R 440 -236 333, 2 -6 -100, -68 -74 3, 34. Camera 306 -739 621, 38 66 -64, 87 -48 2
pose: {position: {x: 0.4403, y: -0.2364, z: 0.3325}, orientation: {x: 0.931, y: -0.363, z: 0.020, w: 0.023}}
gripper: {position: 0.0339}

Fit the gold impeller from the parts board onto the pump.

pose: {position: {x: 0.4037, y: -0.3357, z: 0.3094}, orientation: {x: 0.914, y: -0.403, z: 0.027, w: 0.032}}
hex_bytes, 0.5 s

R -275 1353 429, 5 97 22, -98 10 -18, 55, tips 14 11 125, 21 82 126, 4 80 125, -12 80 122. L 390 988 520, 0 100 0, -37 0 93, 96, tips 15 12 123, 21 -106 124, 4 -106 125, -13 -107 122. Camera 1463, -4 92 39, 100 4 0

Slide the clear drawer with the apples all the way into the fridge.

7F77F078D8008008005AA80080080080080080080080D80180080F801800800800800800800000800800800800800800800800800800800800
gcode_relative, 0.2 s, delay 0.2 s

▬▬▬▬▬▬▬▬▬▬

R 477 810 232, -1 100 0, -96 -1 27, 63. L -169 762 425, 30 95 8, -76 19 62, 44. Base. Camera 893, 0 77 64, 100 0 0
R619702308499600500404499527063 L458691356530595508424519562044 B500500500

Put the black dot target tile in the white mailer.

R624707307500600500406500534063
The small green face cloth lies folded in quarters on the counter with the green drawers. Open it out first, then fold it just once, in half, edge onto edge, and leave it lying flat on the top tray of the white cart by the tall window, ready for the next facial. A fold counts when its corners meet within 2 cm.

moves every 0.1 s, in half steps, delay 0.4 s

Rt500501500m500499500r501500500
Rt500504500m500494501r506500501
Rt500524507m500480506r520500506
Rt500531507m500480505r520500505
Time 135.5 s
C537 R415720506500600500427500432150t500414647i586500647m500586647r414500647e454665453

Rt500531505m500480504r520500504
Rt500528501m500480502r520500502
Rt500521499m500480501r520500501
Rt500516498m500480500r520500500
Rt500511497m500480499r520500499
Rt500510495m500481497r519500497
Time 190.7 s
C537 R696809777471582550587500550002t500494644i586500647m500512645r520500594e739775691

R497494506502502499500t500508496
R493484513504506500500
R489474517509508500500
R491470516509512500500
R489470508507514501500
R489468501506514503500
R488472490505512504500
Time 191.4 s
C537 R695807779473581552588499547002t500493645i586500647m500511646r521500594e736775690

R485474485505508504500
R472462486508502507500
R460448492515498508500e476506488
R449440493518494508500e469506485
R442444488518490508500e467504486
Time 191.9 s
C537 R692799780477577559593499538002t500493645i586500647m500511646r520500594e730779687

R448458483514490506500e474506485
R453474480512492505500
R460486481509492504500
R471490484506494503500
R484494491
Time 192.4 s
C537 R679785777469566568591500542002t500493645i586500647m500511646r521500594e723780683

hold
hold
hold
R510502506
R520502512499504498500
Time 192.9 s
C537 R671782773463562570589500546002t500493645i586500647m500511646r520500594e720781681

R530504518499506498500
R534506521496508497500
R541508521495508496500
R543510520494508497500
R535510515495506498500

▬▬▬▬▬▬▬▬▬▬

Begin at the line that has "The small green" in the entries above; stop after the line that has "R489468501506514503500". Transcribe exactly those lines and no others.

The small green face cloth lies folded in quarters on the counter with the green drawers. Open it out first, then fold it just once, in half, edge onto edge, and leave it lying flat on the top tray of the white cart by the tall window, ready for the next facial. A fold counts when its corners meet within 2 cm.

moves every 0.1 s, in half steps, delay 0.4 s

Rt500501500m500499500r501500500
Rt500504500m500494501r506500501
Rt500524507m500480506r520500506
Rt500531507m500480505r520500505
Time 135.5 s
C537 R415720506500600500427500432150t500414647i586500647m500586647r414500647e454665453

Rt500531505m500480504r520500504
Rt500528501m500480502r520500502
Rt500521499m500480501r520500501
Rt500516498m500480500r520500500
Rt500511497m500480499r520500499
Rt500510495m500481497r519500497
Time 190.7 s
C537 R696809777471582550587500550002t500494644i586500647m500512645r520500594e739775691

R497494506502502499500t500508496
R493484513504506500500
R489474517509508500500
R491470516509512500500
R489470508507514501500
R489468501506514503500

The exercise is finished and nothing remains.